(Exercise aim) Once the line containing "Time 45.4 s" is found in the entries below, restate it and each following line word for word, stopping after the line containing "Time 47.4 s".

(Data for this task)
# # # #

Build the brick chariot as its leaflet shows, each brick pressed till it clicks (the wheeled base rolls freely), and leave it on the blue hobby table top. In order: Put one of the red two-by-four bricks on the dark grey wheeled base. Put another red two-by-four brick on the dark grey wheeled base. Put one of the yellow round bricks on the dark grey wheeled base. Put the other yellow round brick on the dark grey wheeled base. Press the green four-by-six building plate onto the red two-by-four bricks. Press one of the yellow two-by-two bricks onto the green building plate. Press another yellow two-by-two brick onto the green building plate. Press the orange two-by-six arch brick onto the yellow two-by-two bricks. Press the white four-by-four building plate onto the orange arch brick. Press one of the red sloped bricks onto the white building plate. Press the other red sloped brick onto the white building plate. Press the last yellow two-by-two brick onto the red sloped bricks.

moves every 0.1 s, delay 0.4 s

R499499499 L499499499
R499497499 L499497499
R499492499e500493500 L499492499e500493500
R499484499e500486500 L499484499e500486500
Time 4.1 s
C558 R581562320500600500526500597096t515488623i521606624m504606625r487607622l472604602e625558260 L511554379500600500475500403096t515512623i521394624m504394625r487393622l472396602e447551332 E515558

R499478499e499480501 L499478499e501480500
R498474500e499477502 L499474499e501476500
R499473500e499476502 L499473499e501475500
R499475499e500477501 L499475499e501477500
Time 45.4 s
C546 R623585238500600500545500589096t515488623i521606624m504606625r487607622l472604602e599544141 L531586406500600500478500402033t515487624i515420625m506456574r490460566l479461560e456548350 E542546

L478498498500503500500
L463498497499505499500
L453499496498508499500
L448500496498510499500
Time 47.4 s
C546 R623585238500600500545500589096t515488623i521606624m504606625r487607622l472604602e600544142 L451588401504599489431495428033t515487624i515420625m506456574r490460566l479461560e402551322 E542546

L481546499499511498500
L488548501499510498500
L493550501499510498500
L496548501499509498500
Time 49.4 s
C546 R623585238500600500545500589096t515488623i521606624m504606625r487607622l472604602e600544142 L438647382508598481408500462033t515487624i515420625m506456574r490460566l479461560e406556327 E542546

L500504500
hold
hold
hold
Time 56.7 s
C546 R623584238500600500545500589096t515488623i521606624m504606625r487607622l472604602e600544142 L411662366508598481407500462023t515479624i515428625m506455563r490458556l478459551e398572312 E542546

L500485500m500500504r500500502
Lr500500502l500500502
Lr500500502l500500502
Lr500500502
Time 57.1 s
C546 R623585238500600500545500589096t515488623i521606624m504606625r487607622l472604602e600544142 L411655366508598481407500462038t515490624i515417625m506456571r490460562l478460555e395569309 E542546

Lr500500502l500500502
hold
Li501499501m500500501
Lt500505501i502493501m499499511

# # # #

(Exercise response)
Time 45.4 s
C546 R623585238500600500545500589096t515488623i521606624m504606625r487607622l472604602e599544141 L531586406500600500478500402033t515487624i515420625m506456574r490460566l479461560e456548350 E542546

L478498498500503500500
L463498497499505499500
L453499496498508499500
L448500496498510499500
Time 47.4 s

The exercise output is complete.